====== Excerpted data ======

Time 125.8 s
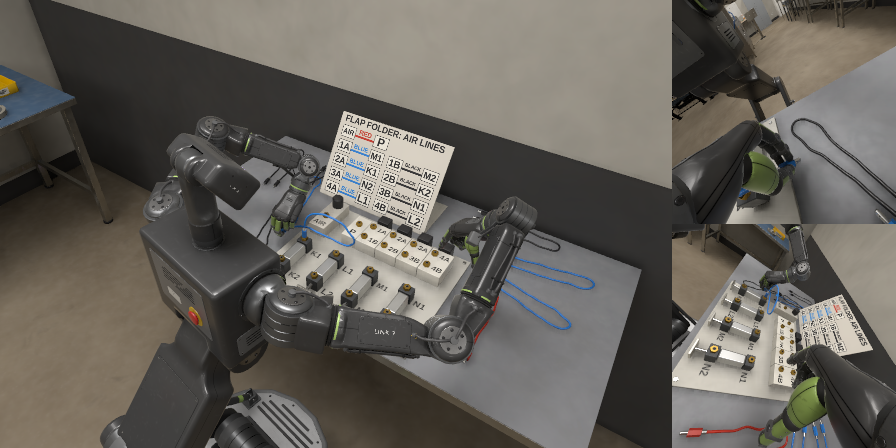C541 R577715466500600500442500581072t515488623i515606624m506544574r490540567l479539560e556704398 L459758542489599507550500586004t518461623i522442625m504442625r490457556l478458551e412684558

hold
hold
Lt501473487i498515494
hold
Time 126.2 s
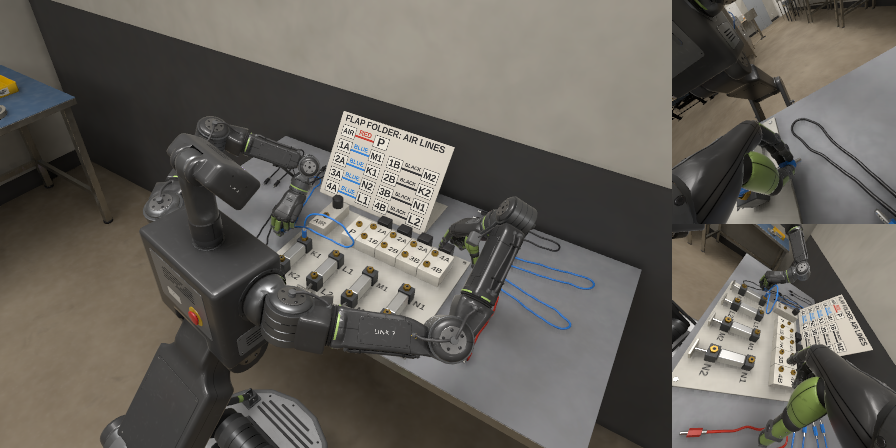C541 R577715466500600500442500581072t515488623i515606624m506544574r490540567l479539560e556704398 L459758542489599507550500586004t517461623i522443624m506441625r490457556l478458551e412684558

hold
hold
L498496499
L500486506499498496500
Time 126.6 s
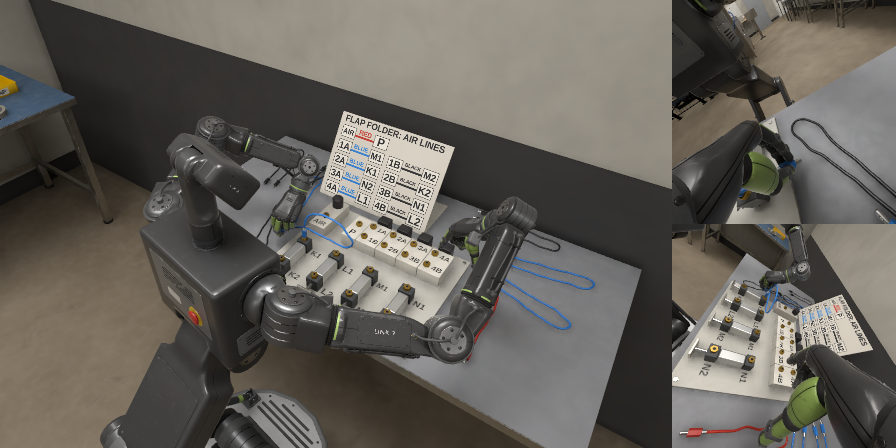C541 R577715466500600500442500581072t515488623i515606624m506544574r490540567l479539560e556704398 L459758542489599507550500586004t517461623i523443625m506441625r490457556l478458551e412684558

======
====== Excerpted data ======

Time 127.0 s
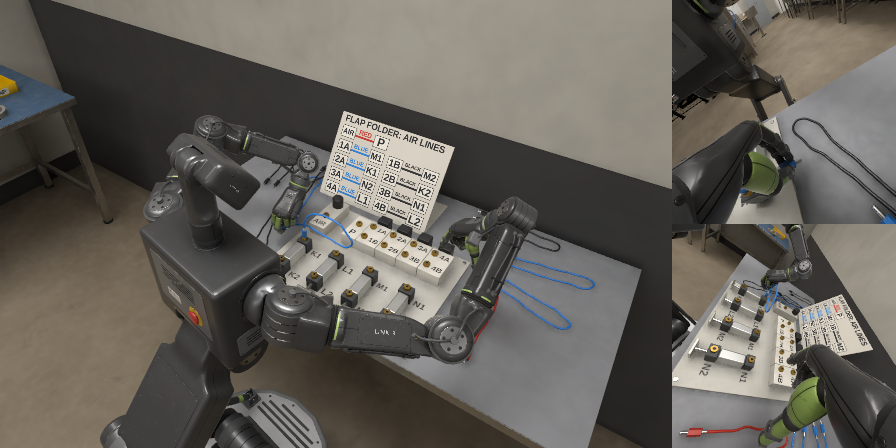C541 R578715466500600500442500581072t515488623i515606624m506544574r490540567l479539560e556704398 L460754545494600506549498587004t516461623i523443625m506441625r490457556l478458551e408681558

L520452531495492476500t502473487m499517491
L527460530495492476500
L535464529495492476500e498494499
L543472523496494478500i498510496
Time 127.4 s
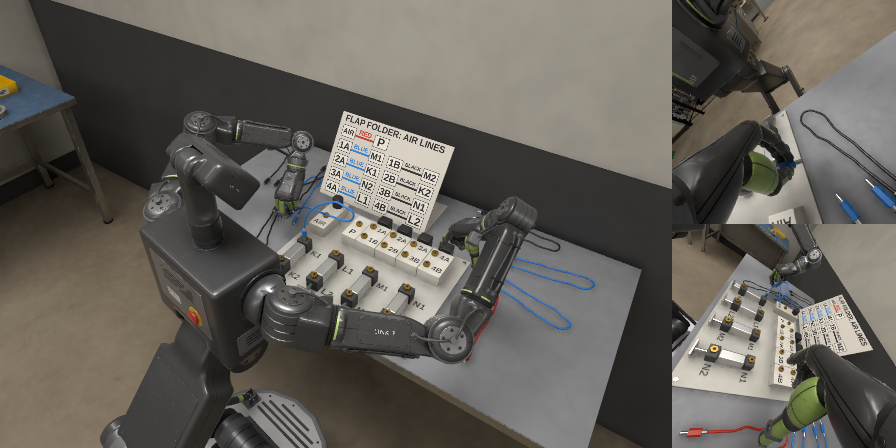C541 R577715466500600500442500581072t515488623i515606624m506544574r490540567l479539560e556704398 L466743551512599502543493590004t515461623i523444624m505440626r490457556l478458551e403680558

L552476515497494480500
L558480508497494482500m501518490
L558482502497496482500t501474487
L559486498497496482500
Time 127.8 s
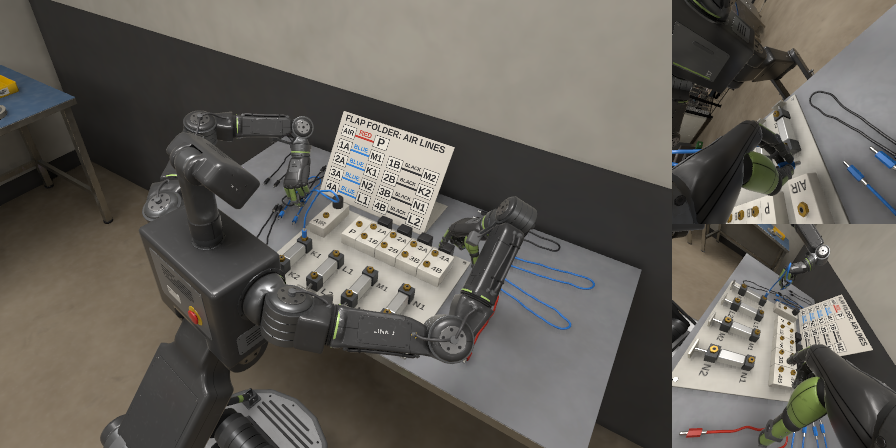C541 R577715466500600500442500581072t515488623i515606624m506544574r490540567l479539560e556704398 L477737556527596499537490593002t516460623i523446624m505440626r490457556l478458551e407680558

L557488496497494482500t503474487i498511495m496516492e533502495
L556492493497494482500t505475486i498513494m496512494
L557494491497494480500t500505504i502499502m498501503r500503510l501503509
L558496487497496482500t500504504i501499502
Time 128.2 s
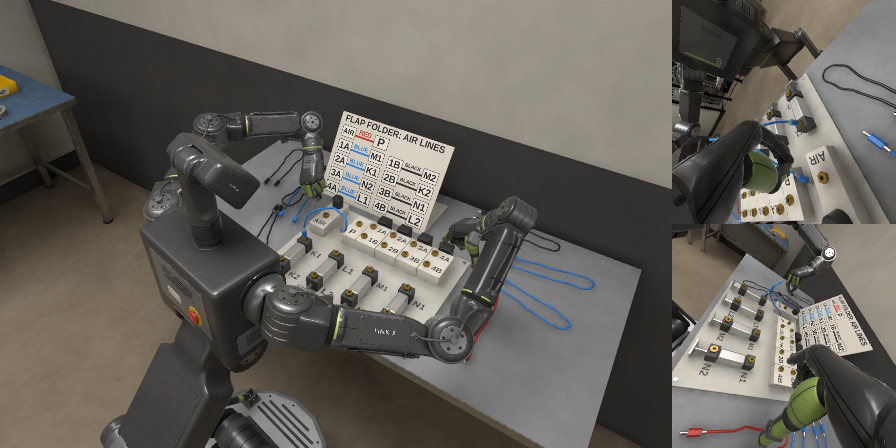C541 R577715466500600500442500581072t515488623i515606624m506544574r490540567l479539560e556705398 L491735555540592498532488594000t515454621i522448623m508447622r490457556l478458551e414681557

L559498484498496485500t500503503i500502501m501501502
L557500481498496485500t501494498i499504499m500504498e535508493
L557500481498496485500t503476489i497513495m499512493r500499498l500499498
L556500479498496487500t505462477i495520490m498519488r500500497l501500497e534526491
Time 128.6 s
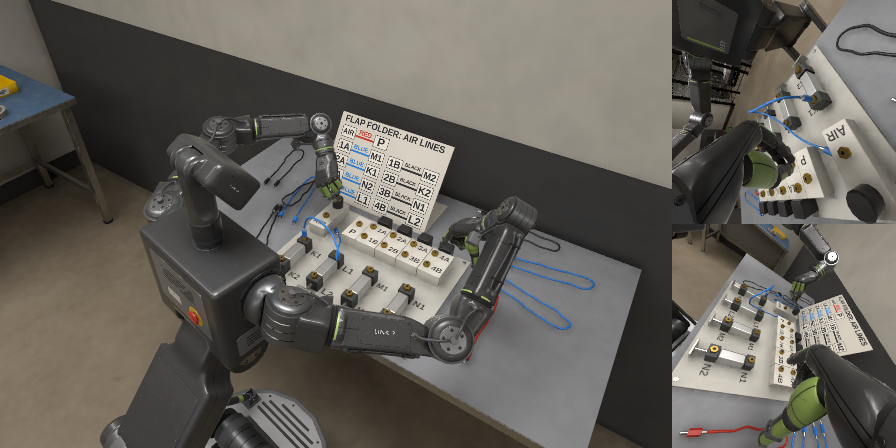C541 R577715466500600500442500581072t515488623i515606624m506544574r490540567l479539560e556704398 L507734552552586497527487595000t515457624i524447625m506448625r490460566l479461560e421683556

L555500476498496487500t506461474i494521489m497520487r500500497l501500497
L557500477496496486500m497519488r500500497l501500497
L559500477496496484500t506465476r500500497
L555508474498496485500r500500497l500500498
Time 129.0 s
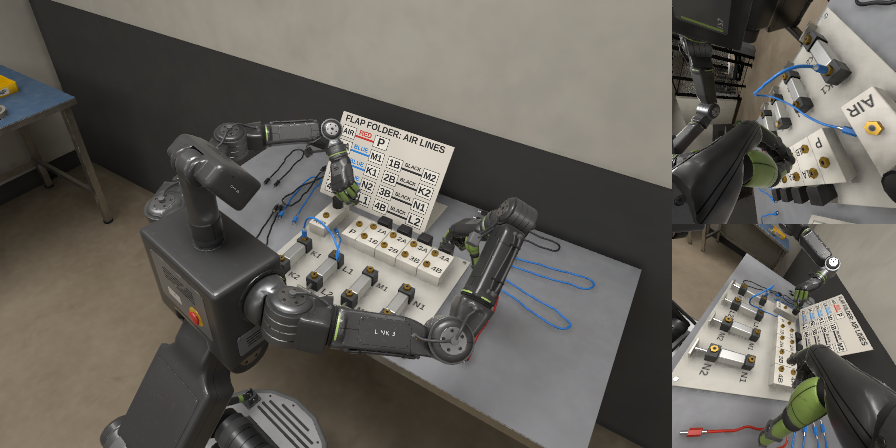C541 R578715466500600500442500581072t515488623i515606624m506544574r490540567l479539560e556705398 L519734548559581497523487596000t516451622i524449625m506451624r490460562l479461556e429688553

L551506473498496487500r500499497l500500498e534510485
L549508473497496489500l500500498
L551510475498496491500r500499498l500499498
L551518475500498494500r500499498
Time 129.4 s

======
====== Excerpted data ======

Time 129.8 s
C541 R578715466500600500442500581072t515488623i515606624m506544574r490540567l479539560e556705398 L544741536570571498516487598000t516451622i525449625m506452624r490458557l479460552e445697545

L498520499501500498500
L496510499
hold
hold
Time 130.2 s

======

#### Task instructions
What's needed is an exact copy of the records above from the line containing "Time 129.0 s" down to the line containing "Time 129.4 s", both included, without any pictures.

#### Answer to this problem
Time 129.0 s
C541 R578715466500600500442500581072t515488623i515606624m506544574r490540567l479539560e556705398 L519734548559581497523487596000t516451622i524449625m506451624r490460562l479461556e429688553

L551506473498496487500r500499497l500500498e534510485
L549508473497496489500l500500498
L551510475498496491500r500499498l500499498
L551518475500498494500r500499498
Time 129.4 s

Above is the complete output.